The Green City Council voted 4-3 against creating a fund to aid safety forces during economic downturns.
The budget stabilization fund would have allowed for 20 percent of the city's unencumbered revenue annually to be directed to a rainy day fund that could be tapped if the city experienced a 10 percent drop in revenue. If no drop occurred, the money would have been redirected to the general fund.
Council members Stephen Dyer, Matt Shaughnessy and Justin Speight voted for the bill Tuesday. Chris Humphrey, Barbara Babbitt, Council President Bob Young and Rocco Yeargin voted no.
During a discussion before the vote, Dyer said: "The legislation restricts the use of this set-aside and ties it to loss in revenue. If our level goes down more than 10 percent, this gives us a cushion to guarantee the same level of safety services that we have.”
He also said: “If you took this legislation and gave it to another city, they would pass it unanimously. I fear that politics has [crept] into this.”

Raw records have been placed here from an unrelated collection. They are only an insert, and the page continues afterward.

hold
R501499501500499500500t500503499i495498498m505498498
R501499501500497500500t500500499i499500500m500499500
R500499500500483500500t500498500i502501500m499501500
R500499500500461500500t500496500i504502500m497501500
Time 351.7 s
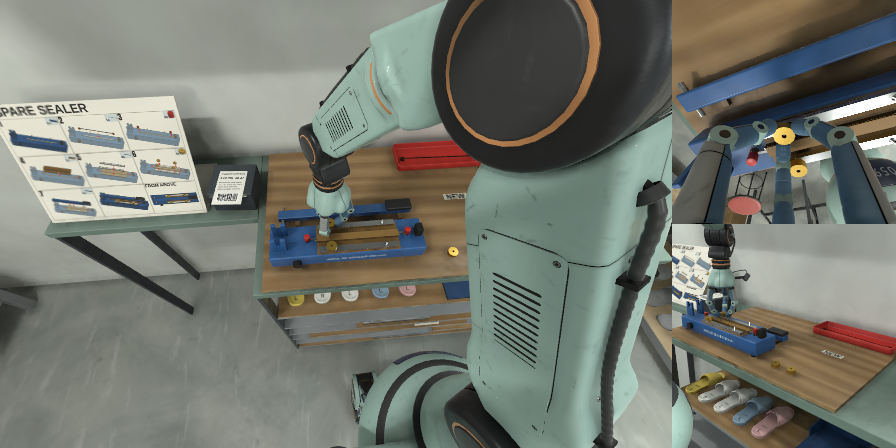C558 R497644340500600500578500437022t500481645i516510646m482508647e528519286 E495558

“If I thought there was a need for this legislation and I thought it was a good idea for the community, I’d vote for it," he said. "The city has a six-month reserve and we don’t need an additional piece of legislation that essentially does the same thing."
At the April 9 meeting, Shaughnessy asked Humphrey if he would recuse himself from voting on the fund because Humphrey is employed by UBS Financial Services, which handles some of the city's investments.
Humphrey sought an opinion from interim law director William Chris on whether the recusal was necessary. Chris told Humphrey on Tuesday that he could find no reason for Humphrey's recusal based on Ohio ethics laws.
Chris said Humphrey’s UBS association was through its private investment division while the funds transfer was done through UBS’s public investment division. He added that Humphrey has no financial interest in the public division.
Some council members also questioned whether Finance Director Steven Schmidt acted properly late last year when he transferred $20 million in city bond investments from Morgan Stanley Investment Banking to UBS without notifying the council.
On Tuesday, Humphrey asked Chris to prepare legislation to notify all council members before city funds are moved.